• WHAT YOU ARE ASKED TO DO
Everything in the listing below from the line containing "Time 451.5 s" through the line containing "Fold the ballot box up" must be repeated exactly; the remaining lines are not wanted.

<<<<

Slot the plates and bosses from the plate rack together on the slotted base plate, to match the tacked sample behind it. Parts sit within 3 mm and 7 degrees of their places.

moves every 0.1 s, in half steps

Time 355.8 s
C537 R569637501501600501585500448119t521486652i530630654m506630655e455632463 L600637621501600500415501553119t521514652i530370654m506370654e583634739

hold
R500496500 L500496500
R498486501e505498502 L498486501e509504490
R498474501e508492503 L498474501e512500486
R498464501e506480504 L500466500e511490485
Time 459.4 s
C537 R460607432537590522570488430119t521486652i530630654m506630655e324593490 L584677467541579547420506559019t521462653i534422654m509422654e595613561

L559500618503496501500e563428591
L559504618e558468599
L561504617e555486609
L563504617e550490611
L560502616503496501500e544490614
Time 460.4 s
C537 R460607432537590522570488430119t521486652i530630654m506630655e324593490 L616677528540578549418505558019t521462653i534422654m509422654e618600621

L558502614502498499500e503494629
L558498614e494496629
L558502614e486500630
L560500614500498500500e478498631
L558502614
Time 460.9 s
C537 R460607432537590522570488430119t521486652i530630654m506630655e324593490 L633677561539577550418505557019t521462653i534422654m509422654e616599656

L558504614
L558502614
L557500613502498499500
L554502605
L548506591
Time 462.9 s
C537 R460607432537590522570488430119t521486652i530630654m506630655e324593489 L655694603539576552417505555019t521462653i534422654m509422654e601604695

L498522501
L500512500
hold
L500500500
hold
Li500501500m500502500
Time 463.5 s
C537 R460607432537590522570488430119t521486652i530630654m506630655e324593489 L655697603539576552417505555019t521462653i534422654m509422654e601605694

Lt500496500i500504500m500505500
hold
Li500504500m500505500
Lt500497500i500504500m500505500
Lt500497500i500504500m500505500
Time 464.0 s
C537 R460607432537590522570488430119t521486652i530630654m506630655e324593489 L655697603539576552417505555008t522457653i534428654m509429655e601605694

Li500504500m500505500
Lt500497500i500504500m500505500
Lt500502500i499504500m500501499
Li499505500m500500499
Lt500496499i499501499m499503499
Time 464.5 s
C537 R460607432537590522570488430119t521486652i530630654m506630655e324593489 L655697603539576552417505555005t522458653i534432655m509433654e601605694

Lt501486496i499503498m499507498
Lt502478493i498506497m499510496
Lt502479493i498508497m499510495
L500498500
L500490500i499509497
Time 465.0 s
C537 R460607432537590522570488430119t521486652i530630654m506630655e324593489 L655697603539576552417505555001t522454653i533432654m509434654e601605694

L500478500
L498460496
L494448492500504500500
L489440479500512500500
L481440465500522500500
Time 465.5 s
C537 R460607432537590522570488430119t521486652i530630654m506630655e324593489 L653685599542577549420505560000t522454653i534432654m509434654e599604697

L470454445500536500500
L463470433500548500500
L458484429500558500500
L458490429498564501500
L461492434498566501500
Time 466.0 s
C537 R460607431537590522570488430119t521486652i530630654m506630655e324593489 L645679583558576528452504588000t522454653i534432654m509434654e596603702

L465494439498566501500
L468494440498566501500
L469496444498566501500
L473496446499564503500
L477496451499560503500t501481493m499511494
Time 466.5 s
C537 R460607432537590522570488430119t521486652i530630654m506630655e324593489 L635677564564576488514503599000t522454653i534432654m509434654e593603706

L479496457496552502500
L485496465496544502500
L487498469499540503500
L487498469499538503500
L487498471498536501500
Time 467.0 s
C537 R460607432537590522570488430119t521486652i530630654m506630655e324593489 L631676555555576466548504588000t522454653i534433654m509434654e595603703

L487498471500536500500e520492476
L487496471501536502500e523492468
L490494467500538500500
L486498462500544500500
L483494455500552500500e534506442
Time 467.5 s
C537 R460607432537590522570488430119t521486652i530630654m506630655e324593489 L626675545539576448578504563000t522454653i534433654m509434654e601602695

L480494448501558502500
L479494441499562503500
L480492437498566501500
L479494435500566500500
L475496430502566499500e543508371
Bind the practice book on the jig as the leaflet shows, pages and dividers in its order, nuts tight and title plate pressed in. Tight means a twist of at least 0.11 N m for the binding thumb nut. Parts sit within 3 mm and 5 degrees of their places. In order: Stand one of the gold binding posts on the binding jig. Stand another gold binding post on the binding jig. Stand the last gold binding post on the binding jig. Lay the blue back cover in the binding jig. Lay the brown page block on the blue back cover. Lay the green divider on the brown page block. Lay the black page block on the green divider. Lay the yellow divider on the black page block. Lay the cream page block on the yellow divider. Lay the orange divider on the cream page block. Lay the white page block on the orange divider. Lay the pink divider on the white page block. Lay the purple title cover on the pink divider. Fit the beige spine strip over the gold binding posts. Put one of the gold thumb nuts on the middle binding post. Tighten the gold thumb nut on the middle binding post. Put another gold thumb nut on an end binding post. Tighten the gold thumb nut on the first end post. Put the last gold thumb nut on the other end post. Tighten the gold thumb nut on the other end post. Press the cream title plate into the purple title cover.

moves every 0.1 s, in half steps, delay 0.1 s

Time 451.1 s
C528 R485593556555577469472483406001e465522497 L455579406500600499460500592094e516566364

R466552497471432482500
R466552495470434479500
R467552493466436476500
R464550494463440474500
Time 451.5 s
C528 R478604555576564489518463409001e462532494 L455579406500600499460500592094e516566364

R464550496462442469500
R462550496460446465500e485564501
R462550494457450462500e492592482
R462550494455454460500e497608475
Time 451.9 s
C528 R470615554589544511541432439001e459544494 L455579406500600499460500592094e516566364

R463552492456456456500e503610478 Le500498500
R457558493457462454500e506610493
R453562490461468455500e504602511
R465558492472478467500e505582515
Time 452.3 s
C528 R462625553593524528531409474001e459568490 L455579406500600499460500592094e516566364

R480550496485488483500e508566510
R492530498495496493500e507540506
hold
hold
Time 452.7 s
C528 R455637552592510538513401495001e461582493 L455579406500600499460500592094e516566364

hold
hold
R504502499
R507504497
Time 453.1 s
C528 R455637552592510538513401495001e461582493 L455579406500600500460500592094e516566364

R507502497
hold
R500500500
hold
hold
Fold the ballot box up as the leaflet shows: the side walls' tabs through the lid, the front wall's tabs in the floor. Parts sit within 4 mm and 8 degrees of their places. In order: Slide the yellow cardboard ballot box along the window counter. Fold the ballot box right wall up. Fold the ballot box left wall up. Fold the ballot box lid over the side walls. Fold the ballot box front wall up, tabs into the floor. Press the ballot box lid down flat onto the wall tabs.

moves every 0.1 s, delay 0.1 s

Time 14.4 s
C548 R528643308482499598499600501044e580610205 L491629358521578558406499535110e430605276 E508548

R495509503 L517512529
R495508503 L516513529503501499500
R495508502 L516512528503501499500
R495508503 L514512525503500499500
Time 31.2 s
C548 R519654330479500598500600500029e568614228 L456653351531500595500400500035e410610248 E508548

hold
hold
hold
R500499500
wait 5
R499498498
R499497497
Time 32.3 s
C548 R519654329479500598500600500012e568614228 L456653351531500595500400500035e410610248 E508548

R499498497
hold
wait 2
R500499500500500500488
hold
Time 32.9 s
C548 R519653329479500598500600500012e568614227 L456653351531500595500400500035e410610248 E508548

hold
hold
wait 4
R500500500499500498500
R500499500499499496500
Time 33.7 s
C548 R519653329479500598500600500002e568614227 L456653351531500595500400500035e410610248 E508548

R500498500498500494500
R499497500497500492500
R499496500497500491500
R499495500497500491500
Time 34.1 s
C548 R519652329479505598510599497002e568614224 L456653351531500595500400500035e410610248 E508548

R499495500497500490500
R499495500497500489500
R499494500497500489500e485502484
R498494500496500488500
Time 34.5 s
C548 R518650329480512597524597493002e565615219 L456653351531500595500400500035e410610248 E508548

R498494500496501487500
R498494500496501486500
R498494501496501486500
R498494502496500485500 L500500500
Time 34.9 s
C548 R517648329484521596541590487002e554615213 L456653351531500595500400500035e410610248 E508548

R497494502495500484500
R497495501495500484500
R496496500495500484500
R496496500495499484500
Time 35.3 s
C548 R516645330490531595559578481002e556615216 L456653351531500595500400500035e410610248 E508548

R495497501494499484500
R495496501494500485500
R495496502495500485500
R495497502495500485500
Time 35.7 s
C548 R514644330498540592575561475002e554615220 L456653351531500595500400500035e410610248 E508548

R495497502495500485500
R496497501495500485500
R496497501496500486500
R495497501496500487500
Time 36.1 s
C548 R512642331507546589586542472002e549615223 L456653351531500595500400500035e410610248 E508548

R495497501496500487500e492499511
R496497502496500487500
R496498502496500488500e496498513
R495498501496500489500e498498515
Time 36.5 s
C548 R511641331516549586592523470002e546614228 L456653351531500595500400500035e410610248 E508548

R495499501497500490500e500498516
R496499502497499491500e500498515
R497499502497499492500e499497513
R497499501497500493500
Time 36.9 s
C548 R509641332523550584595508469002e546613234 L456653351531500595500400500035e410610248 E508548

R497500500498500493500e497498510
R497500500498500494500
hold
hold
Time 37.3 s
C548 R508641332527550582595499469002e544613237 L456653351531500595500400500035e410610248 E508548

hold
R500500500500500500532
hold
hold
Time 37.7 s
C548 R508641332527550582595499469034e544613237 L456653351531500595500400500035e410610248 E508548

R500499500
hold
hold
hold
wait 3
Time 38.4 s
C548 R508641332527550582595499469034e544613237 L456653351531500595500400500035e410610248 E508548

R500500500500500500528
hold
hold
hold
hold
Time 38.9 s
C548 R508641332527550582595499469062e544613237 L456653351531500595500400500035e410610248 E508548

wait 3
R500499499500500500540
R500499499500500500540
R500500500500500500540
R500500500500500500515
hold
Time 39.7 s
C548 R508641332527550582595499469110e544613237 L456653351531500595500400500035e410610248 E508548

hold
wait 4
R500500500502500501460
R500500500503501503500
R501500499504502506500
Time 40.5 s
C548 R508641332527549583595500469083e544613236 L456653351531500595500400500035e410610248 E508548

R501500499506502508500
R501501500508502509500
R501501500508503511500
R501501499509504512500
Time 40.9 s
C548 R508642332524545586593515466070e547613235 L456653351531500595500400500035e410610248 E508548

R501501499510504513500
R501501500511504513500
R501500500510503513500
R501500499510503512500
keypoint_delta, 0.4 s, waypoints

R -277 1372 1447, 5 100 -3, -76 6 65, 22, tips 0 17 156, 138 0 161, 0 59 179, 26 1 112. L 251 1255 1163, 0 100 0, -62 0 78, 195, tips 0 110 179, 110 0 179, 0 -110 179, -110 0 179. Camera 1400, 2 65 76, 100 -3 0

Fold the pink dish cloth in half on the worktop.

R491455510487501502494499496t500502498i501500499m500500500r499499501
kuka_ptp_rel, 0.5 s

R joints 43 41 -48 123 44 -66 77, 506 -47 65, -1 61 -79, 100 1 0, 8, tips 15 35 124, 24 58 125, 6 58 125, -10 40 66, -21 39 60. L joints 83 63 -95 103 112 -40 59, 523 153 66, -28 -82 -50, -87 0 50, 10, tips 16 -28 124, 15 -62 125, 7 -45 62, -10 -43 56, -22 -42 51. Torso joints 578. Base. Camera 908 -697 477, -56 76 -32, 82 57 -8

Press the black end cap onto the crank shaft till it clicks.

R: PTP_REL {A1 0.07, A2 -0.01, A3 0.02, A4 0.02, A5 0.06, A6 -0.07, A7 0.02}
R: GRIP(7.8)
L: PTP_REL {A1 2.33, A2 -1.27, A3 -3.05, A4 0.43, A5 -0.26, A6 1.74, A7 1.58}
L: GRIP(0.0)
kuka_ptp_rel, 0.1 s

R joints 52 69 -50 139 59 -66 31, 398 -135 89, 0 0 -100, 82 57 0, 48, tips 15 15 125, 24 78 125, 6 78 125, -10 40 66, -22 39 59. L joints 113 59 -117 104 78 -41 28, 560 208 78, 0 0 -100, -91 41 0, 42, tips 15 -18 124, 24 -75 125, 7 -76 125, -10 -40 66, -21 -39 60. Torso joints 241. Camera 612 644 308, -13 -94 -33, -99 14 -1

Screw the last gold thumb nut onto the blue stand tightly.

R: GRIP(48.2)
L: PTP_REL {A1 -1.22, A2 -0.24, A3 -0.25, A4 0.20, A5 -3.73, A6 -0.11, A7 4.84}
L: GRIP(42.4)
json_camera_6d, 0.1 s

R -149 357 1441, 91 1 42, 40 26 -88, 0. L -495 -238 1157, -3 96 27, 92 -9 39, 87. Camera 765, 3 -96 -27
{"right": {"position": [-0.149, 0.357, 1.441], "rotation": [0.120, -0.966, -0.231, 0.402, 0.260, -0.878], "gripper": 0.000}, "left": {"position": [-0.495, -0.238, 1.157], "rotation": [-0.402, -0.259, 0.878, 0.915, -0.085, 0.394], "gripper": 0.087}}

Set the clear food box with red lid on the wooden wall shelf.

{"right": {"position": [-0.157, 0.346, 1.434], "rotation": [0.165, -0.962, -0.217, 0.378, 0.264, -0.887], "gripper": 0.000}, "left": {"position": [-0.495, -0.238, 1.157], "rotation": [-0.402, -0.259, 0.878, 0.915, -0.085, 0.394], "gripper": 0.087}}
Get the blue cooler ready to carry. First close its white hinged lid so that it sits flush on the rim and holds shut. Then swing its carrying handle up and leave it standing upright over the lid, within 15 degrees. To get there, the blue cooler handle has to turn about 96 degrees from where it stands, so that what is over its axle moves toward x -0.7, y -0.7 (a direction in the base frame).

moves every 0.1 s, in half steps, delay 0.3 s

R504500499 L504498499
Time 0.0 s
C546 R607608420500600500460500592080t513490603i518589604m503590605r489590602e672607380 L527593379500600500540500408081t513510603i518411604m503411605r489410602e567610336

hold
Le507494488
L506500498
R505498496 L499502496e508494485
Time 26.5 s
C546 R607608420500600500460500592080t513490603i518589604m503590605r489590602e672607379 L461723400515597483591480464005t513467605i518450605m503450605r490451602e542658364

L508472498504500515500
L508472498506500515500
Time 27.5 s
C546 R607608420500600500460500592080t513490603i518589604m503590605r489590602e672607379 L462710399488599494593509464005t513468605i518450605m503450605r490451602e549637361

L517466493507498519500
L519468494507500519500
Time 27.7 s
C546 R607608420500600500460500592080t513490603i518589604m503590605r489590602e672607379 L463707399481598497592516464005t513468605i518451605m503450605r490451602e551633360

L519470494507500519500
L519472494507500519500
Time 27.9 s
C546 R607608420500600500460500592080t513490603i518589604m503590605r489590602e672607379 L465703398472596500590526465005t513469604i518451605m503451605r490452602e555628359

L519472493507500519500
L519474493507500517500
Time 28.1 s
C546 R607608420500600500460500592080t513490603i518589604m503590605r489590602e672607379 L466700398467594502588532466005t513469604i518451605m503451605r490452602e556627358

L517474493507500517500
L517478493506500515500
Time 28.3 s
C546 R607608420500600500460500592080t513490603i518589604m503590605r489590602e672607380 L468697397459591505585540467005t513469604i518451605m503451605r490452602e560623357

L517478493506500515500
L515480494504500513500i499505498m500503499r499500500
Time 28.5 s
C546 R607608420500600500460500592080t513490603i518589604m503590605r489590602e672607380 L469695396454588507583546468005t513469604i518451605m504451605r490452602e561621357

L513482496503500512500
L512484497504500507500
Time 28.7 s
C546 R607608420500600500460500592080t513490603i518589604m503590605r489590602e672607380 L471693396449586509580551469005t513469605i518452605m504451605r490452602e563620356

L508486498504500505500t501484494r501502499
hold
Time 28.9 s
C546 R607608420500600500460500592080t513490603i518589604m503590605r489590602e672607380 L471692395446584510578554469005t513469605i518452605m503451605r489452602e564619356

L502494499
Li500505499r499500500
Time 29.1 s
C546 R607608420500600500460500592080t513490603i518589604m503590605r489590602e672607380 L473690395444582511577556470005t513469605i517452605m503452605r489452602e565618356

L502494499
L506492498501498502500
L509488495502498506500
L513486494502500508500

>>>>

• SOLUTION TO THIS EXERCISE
Time 451.5 s
C528 R478604555576564489518463409001e462532494 L455579406500600499460500592094e516566364

R464550496462442469500
R462550496460446465500e485564501
R462550494457450462500e492592482
R462550494455454460500e497608475
Time 451.9 s
C528 R470615554589544511541432439001e459544494 L455579406500600499460500592094e516566364

R463552492456456456500e503610478 Le500498500
R457558493457462454500e506610493
R453562490461468455500e504602511
R465558492472478467500e505582515
Time 452.3 s
C528 R462625553593524528531409474001e459568490 L455579406500600499460500592094e516566364

R480550496485488483500e508566510
R492530498495496493500e507540506
hold
hold
Time 452.7 s
C528 R455637552592510538513401495001e461582493 L455579406500600499460500592094e516566364

hold
hold
R504502499
R507504497
Time 453.1 s
C528 R455637552592510538513401495001e461582493 L455579406500600500460500592094e516566364

R507502497
hold
R500500500
hold
hold
Fold the ballot box up as the leaflet shows: the side walls' tabs through the lid, the front wall's tabs in the floor. Parts sit within 4 mm and 8 degrees of their places. In order: Slide the yellow cardboard ballot box along the window counter. Fold the ballot box right wall up. Fold the ballot box left wall up. Fold the ballot box lid over the side walls. Fold the ballot box front wall up, tabs into the floor. Press the ballot box lid down flat onto the wall tabs.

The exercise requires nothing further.